Creating reproducible snowflake servers

An introduction to Software Defined Infrastructure

Thomas Kraus
8 min readSep 4, 2017


I used to automate in order to create many identical servers. Now I automate to provision the exact same server again and again. Here’s what I learned on my journey towards using Software Defined Infrastructure.

Back in 2004 I co-founded a small company in software development and web hosting. For the web hosting, we started out with a few servers in a shared data center; in a shared 19" rack even. When it was time to purchase a 4th machine, we decided we should have our own 19" rack. We announced a maintenance window for the few websites and services we were running, and moved the machines to a dedicated rack nearby, still in a shared suite.

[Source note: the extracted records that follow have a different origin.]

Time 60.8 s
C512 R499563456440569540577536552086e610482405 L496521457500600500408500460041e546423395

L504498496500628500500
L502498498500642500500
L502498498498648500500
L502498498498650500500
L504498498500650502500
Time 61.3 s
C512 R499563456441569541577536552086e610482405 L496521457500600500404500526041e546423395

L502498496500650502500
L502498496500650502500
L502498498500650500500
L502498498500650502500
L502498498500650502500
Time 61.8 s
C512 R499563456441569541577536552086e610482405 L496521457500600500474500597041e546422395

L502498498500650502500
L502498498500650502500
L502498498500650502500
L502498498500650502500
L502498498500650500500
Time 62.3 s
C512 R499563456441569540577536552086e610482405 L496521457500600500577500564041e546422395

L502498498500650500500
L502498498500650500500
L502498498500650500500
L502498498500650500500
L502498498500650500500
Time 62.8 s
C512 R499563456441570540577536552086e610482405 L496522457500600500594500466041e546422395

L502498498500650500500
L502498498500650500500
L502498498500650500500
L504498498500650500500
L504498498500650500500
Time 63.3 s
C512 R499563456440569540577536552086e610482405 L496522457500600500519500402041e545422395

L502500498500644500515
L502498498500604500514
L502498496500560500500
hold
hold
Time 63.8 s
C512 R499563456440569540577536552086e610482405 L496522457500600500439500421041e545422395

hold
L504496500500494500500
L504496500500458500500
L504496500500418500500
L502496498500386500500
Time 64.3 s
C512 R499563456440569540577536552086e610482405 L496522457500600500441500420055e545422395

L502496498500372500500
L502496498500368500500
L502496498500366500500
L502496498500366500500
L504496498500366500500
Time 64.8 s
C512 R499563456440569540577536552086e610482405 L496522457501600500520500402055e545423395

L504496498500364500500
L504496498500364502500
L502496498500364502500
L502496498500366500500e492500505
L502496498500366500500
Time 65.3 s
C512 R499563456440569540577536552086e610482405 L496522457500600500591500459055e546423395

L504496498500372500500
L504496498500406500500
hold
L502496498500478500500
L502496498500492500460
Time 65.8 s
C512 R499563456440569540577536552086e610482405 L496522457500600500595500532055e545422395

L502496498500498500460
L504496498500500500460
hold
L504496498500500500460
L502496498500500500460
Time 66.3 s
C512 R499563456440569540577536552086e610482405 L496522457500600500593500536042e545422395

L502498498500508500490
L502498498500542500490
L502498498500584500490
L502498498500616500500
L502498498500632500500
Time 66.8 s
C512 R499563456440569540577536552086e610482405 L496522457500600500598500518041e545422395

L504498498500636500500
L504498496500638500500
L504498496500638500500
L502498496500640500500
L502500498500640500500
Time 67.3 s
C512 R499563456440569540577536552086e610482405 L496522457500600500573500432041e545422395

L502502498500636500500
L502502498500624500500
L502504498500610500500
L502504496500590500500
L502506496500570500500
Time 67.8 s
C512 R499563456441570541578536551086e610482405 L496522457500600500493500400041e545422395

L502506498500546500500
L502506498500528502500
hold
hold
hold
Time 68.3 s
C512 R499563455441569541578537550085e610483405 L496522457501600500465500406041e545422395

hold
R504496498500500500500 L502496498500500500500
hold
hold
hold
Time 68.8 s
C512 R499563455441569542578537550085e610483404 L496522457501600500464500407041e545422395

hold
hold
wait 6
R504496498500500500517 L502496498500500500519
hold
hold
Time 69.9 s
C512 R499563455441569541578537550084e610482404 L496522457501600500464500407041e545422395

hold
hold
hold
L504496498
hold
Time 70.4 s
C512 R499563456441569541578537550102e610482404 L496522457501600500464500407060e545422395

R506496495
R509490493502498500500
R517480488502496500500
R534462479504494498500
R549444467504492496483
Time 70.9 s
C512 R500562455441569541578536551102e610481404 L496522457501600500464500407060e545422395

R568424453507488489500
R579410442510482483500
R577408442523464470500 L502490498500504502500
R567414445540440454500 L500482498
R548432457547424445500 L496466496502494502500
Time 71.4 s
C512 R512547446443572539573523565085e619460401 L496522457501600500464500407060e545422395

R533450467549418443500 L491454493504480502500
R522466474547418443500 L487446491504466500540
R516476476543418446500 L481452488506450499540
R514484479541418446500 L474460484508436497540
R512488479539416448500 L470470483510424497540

As our hosting business grew a little over time we made some redundancy- and connectivity improvements. For example, we added serial port console access to our servers to recover from firewall-related incidents and we added some basic fail-over capabilities. Most of the configuration activities (operating system, networking, middleware, monitoring, backups) were performed manually, so eventually all machines became unique snowflake servers over time. Only our customer-related operations were largely automated, i.e. scripted in Bash.

Any new servers I used to prepare as much as possible at home before installing them in the datacenter. Some installation tasks were scripted, other tasks were fully manual. After sliding them into the 19" rack, I “only” needed to fine-tune the networking configuration via the console for 20 minutes or so.

How are things different now?

Some years later, as a full-time IT consultant for several large, corporate organizations, I noticed the purchasing of new hardware components was still done ad-hoc (project driven), and they would get installed and configured semi-automated, e.g. using disk imaging or scripted software installations. In contrast to my own way of working in the past, most of the software setup work was performed remotely by administrators after the bare metal was in place.

Nowadays, for many administrators, bare metal is not a concern at all anymore. IT infrastructures, the composition of software, hardware and network resources to run software applications, have gone through quite some evolution the last few decades. Not just from a hardware and performance perspective, but especially from a management (i.e. system administration) perspective.

Both lead time and the number of mistakes in for instance setting up new servers or modifying configuration of network equipment, have greatly decreased due to automation. At the same time, traceability and testability of your infrastructure changes have improved enormously.

Hold on, I don’t need all my servers to be identical…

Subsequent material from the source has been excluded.